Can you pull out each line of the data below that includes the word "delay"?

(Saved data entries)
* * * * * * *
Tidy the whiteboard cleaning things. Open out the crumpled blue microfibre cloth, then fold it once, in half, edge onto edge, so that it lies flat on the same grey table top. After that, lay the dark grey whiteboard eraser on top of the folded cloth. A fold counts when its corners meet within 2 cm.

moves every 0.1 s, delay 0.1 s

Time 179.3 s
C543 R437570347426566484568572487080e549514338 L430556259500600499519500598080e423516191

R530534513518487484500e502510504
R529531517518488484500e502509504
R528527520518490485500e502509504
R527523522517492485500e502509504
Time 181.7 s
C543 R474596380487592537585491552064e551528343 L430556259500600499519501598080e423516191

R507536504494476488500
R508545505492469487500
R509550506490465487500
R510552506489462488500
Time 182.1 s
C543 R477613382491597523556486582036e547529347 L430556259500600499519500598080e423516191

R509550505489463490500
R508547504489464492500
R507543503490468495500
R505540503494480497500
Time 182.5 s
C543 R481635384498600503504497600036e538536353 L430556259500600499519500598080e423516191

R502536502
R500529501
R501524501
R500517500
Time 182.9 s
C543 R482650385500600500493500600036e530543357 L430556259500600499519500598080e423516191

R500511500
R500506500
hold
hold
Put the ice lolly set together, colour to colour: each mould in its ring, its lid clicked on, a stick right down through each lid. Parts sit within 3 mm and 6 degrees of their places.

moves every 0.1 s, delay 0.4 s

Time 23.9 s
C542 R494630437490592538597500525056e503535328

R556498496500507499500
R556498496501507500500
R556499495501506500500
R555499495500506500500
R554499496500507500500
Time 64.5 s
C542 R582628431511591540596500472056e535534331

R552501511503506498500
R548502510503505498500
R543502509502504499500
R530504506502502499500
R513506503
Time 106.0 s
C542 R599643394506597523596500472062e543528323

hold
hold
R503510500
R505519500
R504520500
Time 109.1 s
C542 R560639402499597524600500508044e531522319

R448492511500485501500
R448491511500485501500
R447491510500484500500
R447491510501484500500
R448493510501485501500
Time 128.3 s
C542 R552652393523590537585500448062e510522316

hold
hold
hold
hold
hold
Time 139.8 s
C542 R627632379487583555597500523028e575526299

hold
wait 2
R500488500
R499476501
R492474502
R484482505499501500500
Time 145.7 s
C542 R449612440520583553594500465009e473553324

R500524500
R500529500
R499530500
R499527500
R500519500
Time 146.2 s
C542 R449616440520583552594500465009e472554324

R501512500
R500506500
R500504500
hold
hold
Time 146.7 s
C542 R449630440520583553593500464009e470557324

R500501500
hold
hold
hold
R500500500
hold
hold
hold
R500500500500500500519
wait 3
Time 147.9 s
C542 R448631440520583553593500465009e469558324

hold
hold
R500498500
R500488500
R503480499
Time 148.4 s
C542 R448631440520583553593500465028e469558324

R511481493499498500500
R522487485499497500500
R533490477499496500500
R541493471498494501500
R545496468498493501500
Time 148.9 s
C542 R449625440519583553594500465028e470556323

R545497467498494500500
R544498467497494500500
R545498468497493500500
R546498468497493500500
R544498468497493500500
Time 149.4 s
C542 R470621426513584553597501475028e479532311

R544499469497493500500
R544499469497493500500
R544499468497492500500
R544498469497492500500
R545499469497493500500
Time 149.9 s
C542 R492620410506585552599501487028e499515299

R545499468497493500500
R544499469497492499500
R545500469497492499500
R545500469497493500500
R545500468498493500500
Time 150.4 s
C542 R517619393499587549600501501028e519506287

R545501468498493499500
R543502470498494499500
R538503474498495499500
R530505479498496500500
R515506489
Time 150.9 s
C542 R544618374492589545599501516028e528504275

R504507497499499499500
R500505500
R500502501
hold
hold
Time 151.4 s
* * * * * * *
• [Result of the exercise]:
moves every 0.1 s, delay 0.1 s
moves every 0.1 s, delay 0.4 s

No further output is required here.